Антон Орлов - Западня для ведьмы
В Салубе не заплутаешь: городок невелик, планировка без путаницы, и всегда можно спросить дорогу. Зинта забрела в пока еще незнакомые кварталы и вышла на улицу, где стоял храм Госпожи Развилок – такой же аккуратный и приглядно оштукатуренный, как все остальные салубские постройки. Словно морская раковина притворяется пирожным среди настоящих пирожных в кондитерской витрине или мощный и опасный волшебный артефакт лежит среди игрушек, с виду ничем от них не отличимый.
«Ага, вот кто подскажет», – решила Зинта.
Она покинула храм Двуликой спустя полтора часа, озадаченная и не слишком довольная. Полученный в результате гадания ответ на ее вопрос «Как бы мне заставить того, о ком я сейчас думаю, сделать то, что я задумала?» прозвучал так: «Воззвав с утра к Госпоже Вероятностей, посвяти поискам целый день до позднего вечера. Услышь все, что вокруг тебя будет сказано, и среди этого найдешь толковый совет. Расплатишься за него своим трудом, на это потраченным».

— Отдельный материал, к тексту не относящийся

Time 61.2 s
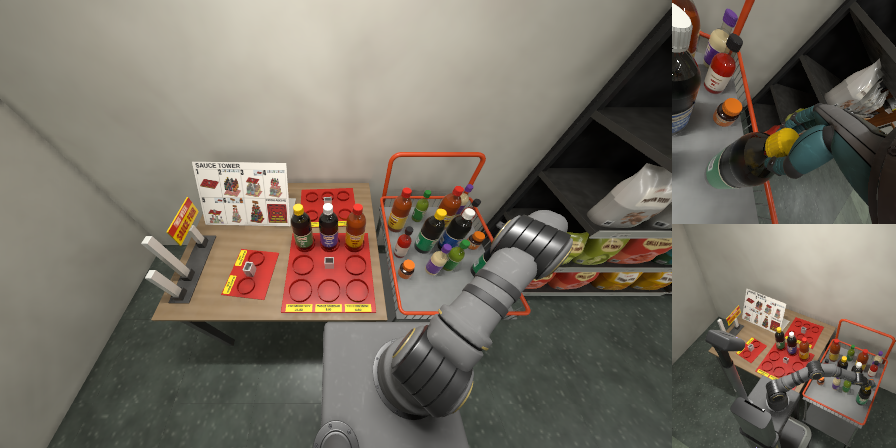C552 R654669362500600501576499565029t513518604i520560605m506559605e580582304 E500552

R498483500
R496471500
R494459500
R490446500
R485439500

Будто из одного присутственного места в другое отослали, проворчала про себя Зинта, в то время как ноги несли ее к примеченной по дороге писчебумажной лавке.
Она купила три простых карандаша, чтобы был запас на всякий случай, и линованную тетрадку. Всего, что будет сказано за день, ей не упомнить, придется записывать. И еще надо придумать, как объяснить столь странное занятие, если кто-нибудь полюбопытствует, что это вдруг на нее нашло.

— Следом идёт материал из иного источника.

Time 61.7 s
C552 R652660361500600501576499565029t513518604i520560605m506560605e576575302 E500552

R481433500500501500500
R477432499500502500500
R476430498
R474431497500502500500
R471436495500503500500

Да, она специально выделит для этого целый день, чтобы повсюду ходить с тетрадкой, и хорошо бы потом хватило ума разобраться, что из сказанного – обещанный совет, а что просто так.
Пообедать она зашла в маленькую чайную на полпути к дому. Самое распространенное кушанье в пергамонских и салубских заведениях – пироги с начинкой. Зинта взяла кружку темного чаю с сахаром и два ломтя пирога: один с мясом и сладким сурийским луком, другой – с капустой и рубленой зеленой масличавкой.
– Мама, не отдавай меня ему, – это прозвучало тихо и безнадежно. – Пожалуйста, не отдавай…
– Тимодия, кушай пирог.
В низком женском голосе за властной интонацией сквозила горечь. Неизвестно, обратила ли на это внимание девочка, но Зинта заметила. За минувшее время она освоилась с местной речью. Суно покупал ей, не жалея денег, специальные артефакты вроде тех, с помощью которых Эдмара ускоренно обучали молонскому языку, так что словарный запас у нее был неплохой, она почти все понимала и говорила грамотно, только акцент остался.
– Я не хочу.
– Кушай через не хочу, а то сил не будет.
Женщина шмыгнула носом. Простужена – или плачет?
– Помнишь, когда я была маленькая, ты говорила, что, если я не буду хорошо кушать, ты отдашь меня злому полицейскому?
– Тимодия, я так говорила, чтобы ты не оставляла еду на тарелке. Никакому полицейскому я бы тебя не отдала.
«Нехорошо пугать детей полицией, из них тогда не вырастет законопослушных доброжителей», – это была мысль скорее в молонском духе, нежели в ларвезийском, и подумала об этом Зинта по-молонски.
– А теперь ты решила отдать меня на самом деле. Я к нему не пойду.
– Пойдешь, – женщина тяжело вздохнула. – Разве ты хочешь заболеть и до конца жизни лежать пластом?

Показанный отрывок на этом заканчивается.